The research will focus on understanding the nonlinear and nonlocal phenomena in swarming dynamics, and models having related structures in fluid mechanic. Three different but related models will be investigated. The first model is the Euler-Alignment system, which describes the flocking behavior in animal swarms. The goal is to develop a robust toolbox to analyze the nonlocal alignment operator and its balance with the drift nonlinearity. Similar behaviors are also observed in other fluid equations including porous medium flow, and surface quasi-geostrophic equations, which will be investigated using the same analytical techniques. The second model is the 2D inviscid Boussinesq equations. The global regularity is one of the outstanding problems in fluid dynamics.
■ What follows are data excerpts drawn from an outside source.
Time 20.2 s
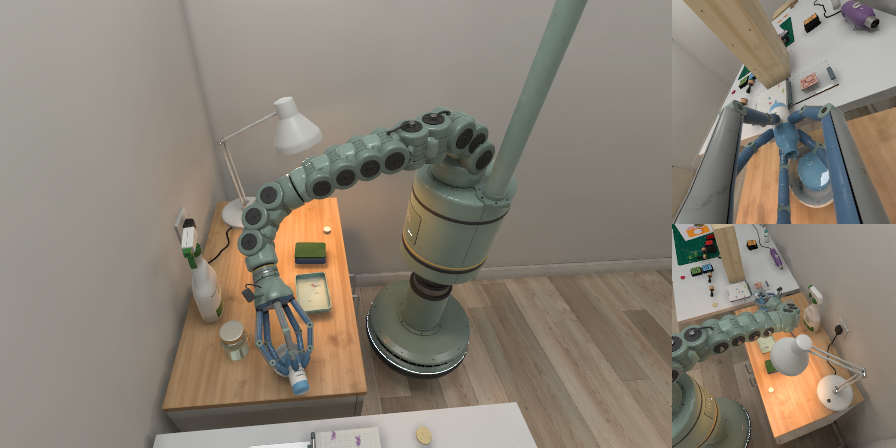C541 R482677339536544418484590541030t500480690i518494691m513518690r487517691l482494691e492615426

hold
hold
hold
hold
The idea is to construct solutions to capture the possible singularity formation, starting from some modified versions of the equations. The third model is the kinetic swarming system. The aim is to investigate the important relation between the kinetic equation and a variety of hydrodynamic limits. In particular, different alignment operators will be considered at the kinetic level. They are expected to lead to different macroscopic limits. All these three sub-projects will advance the mathematical understanding of nonlocal PDEs and related applications. They will also provide education and training to graduate and undergraduate students in this active field.

This award reflects NSF's statutory mission and has been deemed worthy of support through evaluation using the Foundation's intellectual merit and broader impacts review criteria.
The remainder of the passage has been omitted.